Original Link: https://www.anandtech.com/show/14760/hot-chips-31-live-blogs-habanas-approach-to-ai-scaling
Hot Chips 31 Live Blogs: Habana's Approach to AI Scaling
by Dr. Ian Cutress on August 19, 2019 9:15 PM EST- Posted in
- Hot Chips
- Live Blog
- Artificial Intelligence
- Habana
09:21PM EDT - The final talk today at Hot Chips is from Habana, who is discussing its approach to how to scale AI compute.
09:21PM EDT - Goya and Gaudi
09:22PM EDT - Recapping Training vs Inference requirements
09:24PM EDT - Goya processor architecure
09:24PM EDT - 3 engines, RPC, GEMM, and DMA. Work Concurrently with shared SRAM
09:24PM EDT - TPC is VLIW SIMD core, C-programmable
09:24PM EDT - PCIe Gen 4.0 x16
09:24PM EDT - Two DDR4-2666 channels, built on TSMC 16
09:25PM EDT - Supports UINT8 to FP32
09:25PM EDT - Dedicated HW and TPC ISA for special function acceneration
09:25PM EDT - Have to adjust quantization to mix accuracy vs power
09:26PM EDT - PCIe card - Software stack is more important.

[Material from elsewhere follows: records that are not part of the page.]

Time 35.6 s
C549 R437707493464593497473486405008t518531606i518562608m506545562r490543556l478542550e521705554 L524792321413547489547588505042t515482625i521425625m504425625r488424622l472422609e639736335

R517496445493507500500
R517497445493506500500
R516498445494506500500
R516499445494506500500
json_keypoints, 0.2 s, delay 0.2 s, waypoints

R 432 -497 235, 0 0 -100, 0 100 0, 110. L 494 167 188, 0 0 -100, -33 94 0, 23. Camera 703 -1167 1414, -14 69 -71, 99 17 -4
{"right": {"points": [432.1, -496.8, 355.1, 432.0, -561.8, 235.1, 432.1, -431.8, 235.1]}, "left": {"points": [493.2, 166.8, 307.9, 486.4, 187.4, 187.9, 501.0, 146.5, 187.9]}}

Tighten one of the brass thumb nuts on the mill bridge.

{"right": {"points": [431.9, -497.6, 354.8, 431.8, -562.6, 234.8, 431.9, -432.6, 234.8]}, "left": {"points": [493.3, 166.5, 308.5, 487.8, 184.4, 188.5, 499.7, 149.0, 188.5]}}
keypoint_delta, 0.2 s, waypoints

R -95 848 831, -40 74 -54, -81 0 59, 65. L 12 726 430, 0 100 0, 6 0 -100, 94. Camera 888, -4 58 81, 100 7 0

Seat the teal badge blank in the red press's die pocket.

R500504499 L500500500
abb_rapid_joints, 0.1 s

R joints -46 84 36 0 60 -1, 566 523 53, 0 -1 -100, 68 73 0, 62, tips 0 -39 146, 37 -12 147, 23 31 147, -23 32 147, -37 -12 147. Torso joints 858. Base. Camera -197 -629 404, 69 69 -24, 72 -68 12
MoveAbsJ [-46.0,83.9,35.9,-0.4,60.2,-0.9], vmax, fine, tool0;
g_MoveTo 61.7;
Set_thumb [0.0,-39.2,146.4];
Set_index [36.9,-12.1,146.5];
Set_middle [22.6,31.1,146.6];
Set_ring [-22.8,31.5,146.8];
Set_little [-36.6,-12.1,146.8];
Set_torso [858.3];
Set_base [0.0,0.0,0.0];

09:26PM EDT - Habana is a software company that just happens to do hardware
09:27PM EDT - Graph compiler with built-in quantization engine
09:27PM EDT - Multiple recipes can be loaded for the hardware
09:28PM EDT - Goya supports models trained on any processor: CPU, GPU, TPU, Gaudi etc
09:28PM EDT - Users can create custom layers and kernels
09:29PM EDT - Still market leader since benchmarks made 11 months ago vs common CPU/GPU
09:29PM EDT - New for today, natural language benchmark results
09:30PM EDT - Support BERT architecture on Goya
09:30PM EDT - GEMMs and TPCs are fully utilized
09:30PM EDT - Chip was designed long before BERT was invested
09:30PM EDT - invented
09:30PM EDT - High degree of accuracy when quantized
09:30PM EDT - Software managed SRAM
09:31PM EDT - Now Gaudi, the training processor
09:31PM EDT - Performance at Scale, high throughput at low batch size, high power efficiency
09:32PM EDT - Enable native ethernet scale out - on chip RDMA over Converged Ethernet
09:32PM EDT - Open Compute Project Accelerator Module: OAM = (OCP)AM
09:32PM EDT - Framework and ML compiler support, rich TPC Kernet Library
09:32PM EDT - Architecture looks similar to Goya
09:33PM EDT - Networking has changed, memory has changed
09:33PM EDT - PCIe 4.0 x16, 4x8GB HBM
09:33PM EDT - 10x 100 GbE, or 20x50 GbE
09:33PM EDT - Supports UINT8 to FP32 and BF16
09:34PM EDT - SW supports profiling tools
09:34PM EDT - Only AI Training chip with RoCE v2
09:35PM EDT - NVIDIA was first to showcase RoCE v2 for AI, but they haven't implemented it yet
09:36PM EDT - NVIDIA GPU is much more complex with RoCE v2 support via Mellanox
09:36PM EDT - Gaudi integrates both
09:36PM EDT - Supports Lossless and Lossy fabrics
09:36PM EDT - Advanced congestion controls
09:37PM EDT - Customers can buy OAM cards or an 8 card Server
09:38PM EDT - Server box has no CPU, up to customer to config to needed. Uses mini-SAS HD
09:38PM EDT - Ethernet connectivity for point-to-point links with non-blocking full mesh
09:38PM EDT - 3 ports per card for scale up
09:39PM EDT - Can choose ratio of CPUs to Gaudi cards
09:39PM EDT - Gaudi vs DGX
09:40PM EDT - Unlike DGX, do not force user to separate PCIe between management and scaleout. Gaudi offers separate PCIe ports
09:41PM EDT - PCIe card dual slot also available
09:41PM EDT - HL-200
09:41PM EDT - Data parallel possible, model parallel possible
09:44PM EDT - Can leapfrog performance over DGX-2 due to better connectivity. Can connect 64 gaudi chips with non-blocking throughput
09:45PM EDT - Q&A time
09:46PM EDT - Q: What type of quantization requires a processor? There is no quantization processor. There's a software engine that takes an FP32 model and can quantize to data types that are more efficient and gives the feedback on the accuracy
09:47PM EDT - Q: Can you comment on interconnectivity of GEMM? A: It's one functional unit.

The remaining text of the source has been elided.